I wore my Sad Sweater yesterday.
Yes, you read that correctly.
I figured if I was to Be Present for the month of December, why should it only be during moments of joy. That wouldn't be truthful or authentic to what life sometimes gives us, no matter how many positive vibes we send out to the universe. So I decided to share whatever came my way. Good or bad.
This particular piece of clothing was named 'the Sad Sweater' because I only wore it on sad occasions. It never came out of the closet for any other reason. I could not bring myself to wear it out any other time.
I never went out looking to purchase a sweater for such an occasion, this particular sweater just happened to be the one I chose. It may not look like much but it's a beautiful sweater. I feel secure and protected in this sweater like nothing can get in. It's my armour for when I need to battle Sadness. When the battle is complete, I fold it away and hope it doesn't need to come out anytime soon.

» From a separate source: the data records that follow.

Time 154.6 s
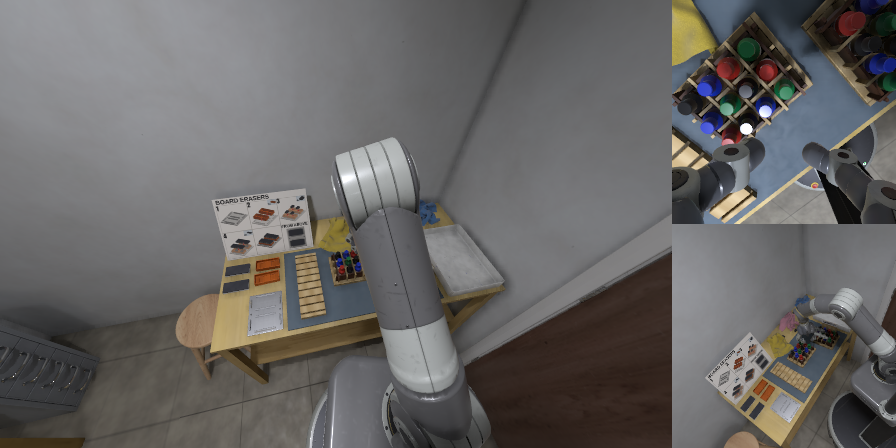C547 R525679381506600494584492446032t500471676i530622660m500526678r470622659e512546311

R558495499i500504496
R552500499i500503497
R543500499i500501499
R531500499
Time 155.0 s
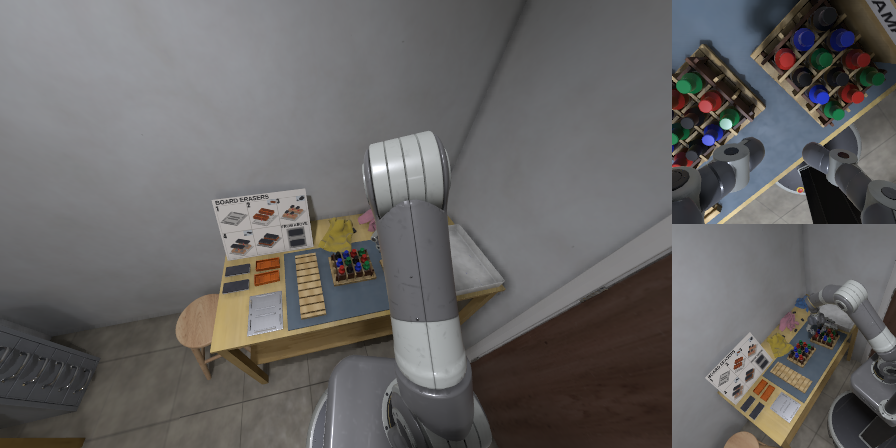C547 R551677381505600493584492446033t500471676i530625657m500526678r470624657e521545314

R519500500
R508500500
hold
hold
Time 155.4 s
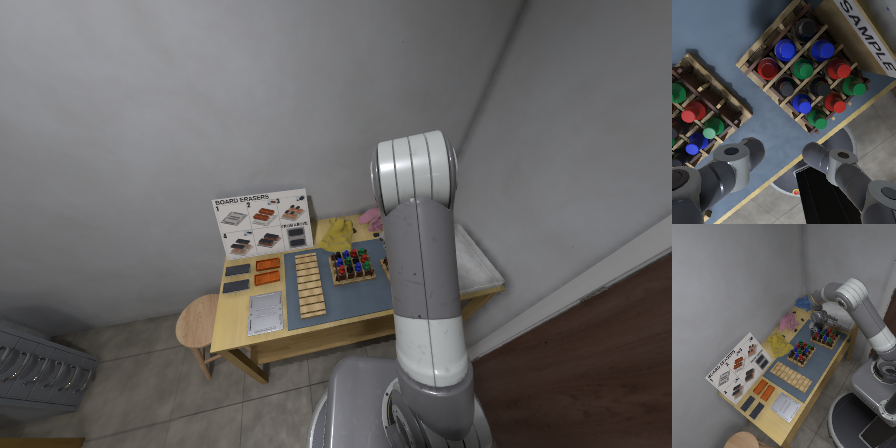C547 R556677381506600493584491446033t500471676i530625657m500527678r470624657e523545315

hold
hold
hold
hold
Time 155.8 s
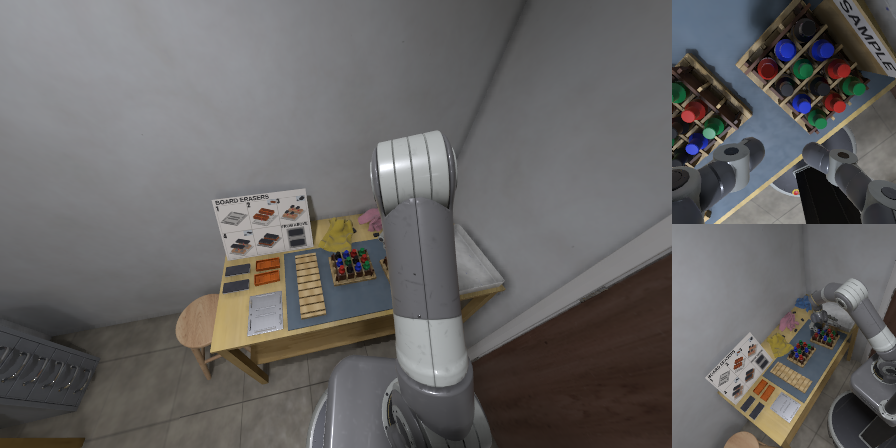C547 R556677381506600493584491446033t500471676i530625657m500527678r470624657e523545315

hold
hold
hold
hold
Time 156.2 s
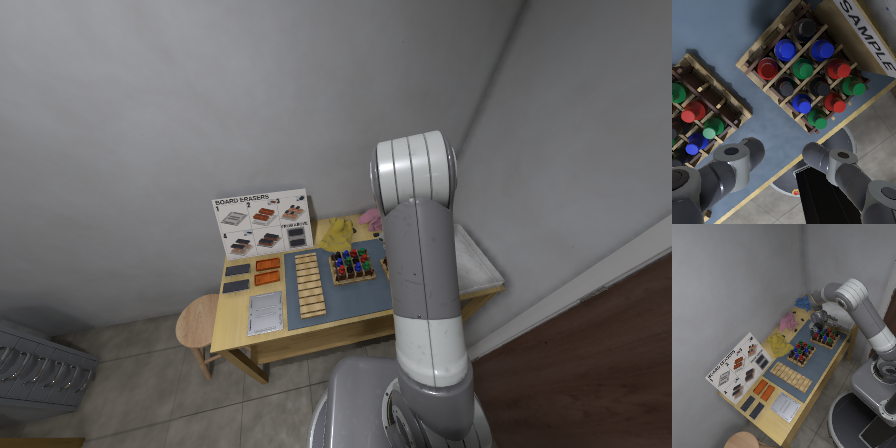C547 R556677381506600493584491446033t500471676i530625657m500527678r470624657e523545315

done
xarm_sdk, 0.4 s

How odd that a piece of clothing can bring about feelings of security and protection?
But my goal for this month and my wish for our family these days is to Be Present in the moments. During these days of Being PRESENT, I have been examining my thoughts and feelings in new ways. Making sure that I truly feel the moments happening in my life.
All of the moments, the good and the not so good.
So, that brings me back to the sweater...
My coat of armour...
As vulnerable as I feel on the outside, I am protected on the inside.
"What an interesting thought" I said to my Self. (I am rightfully able to refer to myself as Self after all...)
If we can only have one feeling in any one moment, I get to choose what those feeling are. I can recognize it for what it is and accept those feelings. I can examine those feelings. I can feel those feelings.
I can ignore those feelings and put them away in the back of my mind which I have become quite proficient at in the past. How many times do we put those thoughts and feelings away only to discover that they are always there lingering?
Today was different.
I put on the Sad Sweater, and in that particular moment I was okay with my feelings. Because this was a sad time and if I accepted my feelings and my thoughts, I would be able to move past that moment.
I wore the sweater and was complimented on how beautiful it was.
When I mentioned that this was my Sad Sweater, what a shame I thought that I had relinquished to wearing it only for sad occasions. But like any moment that I have, I examined the thought in a different way and changed that thought.
It was no longer the Sad Sweater but a special uniform to recognize the moments that this sweater and I had shared. The special people that it stood for. The fond memories it carried only for them.
How special I thought. Something only for them. At the end of the day, I lovingly folded it up and put it in its special place in the closet. It is now the Special Sweater because that is what BEing Present felt like.